21 Citations (Scopus)

Abstract

Objective: The management of patients with atrial fibrillation (AF) following a myocardial infarction (MI) remains uncertain. This study compared a rate control strategy to an anti-arrhythmic-based rhythm control strategy for the treatment of AF following myocardial infarction. Design, setting and patients: We studied 1131 patients with AF after MI who were enrolled in the Valsartan in Acute Myocardial Infarction Trial (VALIANT). We classified patients into those treated with a rhythm control strategy (n=371) and those treated with a rate control strategy (n=760). Main outcomes measures: Using Cox models, we compared the two groups with respect to both death and stroke during two different time periods after randomisation for which data collection had been prespecified: 0e45 days and 45e1096 days.

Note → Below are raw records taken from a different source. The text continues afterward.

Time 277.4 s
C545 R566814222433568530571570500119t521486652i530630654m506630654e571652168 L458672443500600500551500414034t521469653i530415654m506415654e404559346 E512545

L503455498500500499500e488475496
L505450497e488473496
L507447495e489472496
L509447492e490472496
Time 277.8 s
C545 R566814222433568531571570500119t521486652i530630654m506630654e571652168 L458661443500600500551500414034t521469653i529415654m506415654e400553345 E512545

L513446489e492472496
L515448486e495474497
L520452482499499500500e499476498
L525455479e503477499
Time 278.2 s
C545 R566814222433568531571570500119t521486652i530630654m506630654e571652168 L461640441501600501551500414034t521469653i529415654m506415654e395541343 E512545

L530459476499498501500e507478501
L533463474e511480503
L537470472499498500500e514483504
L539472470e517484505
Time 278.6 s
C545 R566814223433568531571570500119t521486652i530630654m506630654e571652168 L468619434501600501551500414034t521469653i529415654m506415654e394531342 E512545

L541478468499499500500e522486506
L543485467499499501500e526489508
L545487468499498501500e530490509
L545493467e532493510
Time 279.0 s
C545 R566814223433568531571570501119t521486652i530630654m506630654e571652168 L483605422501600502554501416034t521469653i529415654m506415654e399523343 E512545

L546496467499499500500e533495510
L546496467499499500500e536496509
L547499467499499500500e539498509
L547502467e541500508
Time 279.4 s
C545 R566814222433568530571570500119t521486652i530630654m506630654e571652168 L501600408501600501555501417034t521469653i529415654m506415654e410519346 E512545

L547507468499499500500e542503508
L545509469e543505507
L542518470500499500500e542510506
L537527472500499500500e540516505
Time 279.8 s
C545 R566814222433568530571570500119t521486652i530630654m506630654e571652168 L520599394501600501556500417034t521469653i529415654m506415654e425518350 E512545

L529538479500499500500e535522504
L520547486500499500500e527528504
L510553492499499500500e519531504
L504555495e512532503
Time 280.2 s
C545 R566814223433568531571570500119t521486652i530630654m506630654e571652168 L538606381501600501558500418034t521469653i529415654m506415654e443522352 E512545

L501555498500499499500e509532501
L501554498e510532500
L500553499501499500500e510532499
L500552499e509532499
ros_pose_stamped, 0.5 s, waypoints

Results: After adjustment, a rhythm control strategy was found to be associated with increased early mortality (0-45 days: HR: 1.9, 95% CI 1.2 to 3.0, p=0.004) but not late mortality (45-1096 days: HR 1.1, 95% CI 0.9 to 1.4, p=0.45). No difference was observed in the incidence of stroke (0-45 days: HR 1.2, 95% CI 0.4 to 3.7, p=0.73; 45-1096 days: HR 0.6, 95% CI 0.3 to 1.3, p=0.21). Conclusions: In patients with AF after an MI, an antiarrhythmic drug-based rhythm control strategy is associated with excess 45-day mortality compared with a rate control strategy, but is not associated with increased mortality outside of the immediate peri-infarct period. These results potentially identify a patient population in whom the use of anti-arrhythmic drug therapy may portend an increased risk of death.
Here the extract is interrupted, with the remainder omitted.